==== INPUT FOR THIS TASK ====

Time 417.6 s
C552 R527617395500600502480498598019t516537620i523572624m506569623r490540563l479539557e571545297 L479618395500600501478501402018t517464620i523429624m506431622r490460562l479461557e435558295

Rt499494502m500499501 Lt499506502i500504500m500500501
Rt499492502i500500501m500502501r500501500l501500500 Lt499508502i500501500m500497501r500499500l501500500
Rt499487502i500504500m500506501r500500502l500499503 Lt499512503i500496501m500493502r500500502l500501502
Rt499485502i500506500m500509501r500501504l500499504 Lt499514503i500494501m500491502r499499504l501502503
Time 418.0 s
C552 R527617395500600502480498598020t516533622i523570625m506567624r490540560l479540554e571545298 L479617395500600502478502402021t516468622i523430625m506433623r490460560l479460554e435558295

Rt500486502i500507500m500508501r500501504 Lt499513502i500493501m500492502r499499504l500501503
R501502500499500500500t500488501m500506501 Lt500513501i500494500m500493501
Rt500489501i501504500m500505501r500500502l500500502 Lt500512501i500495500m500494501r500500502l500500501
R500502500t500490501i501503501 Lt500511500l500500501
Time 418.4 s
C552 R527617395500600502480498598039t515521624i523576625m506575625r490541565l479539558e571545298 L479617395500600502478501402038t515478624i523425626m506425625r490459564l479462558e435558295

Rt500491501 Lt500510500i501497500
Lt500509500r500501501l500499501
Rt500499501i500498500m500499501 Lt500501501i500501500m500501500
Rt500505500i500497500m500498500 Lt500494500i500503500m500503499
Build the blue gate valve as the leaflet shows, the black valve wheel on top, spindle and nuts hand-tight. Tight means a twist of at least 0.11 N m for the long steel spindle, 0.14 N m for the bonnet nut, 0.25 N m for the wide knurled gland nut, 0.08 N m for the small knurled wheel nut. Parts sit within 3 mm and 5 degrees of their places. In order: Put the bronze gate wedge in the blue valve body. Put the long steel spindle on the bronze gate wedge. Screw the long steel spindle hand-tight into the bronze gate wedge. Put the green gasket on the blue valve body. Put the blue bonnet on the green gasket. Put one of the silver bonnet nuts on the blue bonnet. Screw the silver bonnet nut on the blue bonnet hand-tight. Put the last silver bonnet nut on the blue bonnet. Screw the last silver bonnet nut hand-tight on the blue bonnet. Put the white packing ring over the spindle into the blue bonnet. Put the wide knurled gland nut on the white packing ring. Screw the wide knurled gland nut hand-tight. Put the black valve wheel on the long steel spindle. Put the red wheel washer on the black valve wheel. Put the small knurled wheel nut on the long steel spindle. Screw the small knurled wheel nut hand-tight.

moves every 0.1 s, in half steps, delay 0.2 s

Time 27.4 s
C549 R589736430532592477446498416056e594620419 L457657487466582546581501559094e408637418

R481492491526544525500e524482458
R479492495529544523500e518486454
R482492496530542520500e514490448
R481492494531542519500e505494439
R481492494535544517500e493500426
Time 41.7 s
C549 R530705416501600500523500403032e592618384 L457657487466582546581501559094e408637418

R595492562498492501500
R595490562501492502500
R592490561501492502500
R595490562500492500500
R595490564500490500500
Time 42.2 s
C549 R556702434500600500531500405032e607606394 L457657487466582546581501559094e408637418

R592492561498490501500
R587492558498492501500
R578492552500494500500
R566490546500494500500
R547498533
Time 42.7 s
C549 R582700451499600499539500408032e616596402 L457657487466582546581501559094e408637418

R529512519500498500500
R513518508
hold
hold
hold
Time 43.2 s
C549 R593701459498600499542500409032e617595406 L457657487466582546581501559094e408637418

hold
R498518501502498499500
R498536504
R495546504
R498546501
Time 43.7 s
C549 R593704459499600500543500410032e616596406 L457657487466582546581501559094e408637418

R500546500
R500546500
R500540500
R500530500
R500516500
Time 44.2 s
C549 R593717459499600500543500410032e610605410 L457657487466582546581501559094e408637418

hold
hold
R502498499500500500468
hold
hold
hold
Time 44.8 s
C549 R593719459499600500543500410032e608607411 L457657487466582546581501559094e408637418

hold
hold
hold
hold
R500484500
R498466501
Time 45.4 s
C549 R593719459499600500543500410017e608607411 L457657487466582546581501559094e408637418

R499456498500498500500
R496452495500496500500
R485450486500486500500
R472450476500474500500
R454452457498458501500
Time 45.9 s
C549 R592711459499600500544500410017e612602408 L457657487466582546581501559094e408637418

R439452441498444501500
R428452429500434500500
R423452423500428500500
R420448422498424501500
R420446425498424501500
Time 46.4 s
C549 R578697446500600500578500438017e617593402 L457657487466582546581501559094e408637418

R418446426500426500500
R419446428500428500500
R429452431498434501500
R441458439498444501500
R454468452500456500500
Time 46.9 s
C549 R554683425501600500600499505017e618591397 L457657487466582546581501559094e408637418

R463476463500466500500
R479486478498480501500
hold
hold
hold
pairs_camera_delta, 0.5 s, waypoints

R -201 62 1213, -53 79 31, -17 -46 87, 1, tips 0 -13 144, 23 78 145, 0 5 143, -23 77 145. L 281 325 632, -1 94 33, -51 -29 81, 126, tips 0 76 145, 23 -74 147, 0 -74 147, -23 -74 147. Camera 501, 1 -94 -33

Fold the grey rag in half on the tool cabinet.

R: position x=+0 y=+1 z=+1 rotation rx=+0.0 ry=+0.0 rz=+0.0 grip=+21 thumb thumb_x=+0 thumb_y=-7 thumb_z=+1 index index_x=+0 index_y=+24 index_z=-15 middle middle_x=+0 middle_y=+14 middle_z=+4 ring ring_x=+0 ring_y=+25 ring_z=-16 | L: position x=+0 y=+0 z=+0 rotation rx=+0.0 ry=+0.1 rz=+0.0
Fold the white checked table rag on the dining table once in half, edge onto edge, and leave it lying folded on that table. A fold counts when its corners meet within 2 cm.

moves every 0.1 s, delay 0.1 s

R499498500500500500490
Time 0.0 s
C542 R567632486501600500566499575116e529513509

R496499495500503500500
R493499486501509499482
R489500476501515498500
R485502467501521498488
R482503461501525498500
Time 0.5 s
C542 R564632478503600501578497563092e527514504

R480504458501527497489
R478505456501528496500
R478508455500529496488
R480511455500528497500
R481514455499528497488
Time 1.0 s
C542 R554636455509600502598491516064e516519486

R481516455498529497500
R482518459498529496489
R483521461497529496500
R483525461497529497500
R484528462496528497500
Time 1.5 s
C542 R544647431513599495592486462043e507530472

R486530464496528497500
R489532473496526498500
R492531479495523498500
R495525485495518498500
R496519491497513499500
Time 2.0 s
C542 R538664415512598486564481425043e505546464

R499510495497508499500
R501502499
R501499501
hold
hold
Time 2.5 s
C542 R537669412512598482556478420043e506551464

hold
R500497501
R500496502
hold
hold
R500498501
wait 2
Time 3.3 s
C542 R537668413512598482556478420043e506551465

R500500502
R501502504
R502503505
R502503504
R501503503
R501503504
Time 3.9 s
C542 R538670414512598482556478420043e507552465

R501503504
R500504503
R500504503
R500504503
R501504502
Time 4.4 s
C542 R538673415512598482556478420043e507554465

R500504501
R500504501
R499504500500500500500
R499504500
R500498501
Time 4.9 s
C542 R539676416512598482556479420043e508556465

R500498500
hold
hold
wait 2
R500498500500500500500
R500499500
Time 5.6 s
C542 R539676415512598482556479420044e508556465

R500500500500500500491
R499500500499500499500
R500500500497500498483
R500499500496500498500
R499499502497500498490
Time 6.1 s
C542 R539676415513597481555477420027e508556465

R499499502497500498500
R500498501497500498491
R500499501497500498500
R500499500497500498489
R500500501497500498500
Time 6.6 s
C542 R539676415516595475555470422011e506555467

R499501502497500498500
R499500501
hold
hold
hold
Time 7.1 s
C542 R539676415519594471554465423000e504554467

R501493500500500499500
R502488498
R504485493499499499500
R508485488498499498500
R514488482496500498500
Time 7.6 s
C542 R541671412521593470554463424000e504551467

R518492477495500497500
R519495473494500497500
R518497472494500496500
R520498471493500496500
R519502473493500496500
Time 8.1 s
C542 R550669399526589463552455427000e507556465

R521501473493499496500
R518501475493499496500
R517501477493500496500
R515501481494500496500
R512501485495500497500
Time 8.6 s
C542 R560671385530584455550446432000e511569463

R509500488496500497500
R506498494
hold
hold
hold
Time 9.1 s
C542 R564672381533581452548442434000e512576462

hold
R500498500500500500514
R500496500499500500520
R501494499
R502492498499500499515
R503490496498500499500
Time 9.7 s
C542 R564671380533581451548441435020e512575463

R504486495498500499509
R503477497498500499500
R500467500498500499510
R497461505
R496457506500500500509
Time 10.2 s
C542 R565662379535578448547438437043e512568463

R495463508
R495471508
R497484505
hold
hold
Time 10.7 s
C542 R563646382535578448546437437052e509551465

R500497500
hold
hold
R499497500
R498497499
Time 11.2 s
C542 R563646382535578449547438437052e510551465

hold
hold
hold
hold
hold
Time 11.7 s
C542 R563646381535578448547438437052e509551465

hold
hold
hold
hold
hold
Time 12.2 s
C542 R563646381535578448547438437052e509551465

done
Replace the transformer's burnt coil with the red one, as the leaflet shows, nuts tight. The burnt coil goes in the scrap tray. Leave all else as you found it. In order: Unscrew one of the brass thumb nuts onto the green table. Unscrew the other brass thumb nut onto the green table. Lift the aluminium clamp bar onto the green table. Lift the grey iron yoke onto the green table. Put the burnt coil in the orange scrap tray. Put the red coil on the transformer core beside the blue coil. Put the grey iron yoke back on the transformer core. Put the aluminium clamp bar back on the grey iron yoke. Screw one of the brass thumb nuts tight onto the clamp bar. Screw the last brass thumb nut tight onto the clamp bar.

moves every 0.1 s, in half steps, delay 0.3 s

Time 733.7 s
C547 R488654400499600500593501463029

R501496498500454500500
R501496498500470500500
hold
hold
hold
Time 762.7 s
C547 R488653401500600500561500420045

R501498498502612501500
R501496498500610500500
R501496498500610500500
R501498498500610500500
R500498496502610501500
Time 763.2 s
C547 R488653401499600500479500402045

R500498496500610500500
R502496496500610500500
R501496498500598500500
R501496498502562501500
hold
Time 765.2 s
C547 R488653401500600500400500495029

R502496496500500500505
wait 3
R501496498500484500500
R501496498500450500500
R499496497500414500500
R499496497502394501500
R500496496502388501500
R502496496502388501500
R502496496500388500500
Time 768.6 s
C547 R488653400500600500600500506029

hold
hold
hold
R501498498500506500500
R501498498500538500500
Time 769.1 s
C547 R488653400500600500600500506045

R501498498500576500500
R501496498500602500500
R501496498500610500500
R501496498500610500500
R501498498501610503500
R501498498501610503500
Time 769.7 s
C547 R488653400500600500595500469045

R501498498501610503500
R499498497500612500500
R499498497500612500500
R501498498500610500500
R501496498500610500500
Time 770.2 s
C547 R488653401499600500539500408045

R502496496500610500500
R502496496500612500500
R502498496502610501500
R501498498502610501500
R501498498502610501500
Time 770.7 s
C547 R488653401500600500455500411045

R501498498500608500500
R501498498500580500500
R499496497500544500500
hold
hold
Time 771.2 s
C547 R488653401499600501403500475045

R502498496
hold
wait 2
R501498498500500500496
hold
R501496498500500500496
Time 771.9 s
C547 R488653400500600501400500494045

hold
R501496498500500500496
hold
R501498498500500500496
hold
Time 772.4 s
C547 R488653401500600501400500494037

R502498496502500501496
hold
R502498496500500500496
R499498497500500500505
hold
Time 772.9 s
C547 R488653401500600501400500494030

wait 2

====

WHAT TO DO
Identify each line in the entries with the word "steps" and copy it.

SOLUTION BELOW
moves every 0.1 s, in half steps, delay 0.2 s
moves every 0.1 s, in half steps, delay 0.3 s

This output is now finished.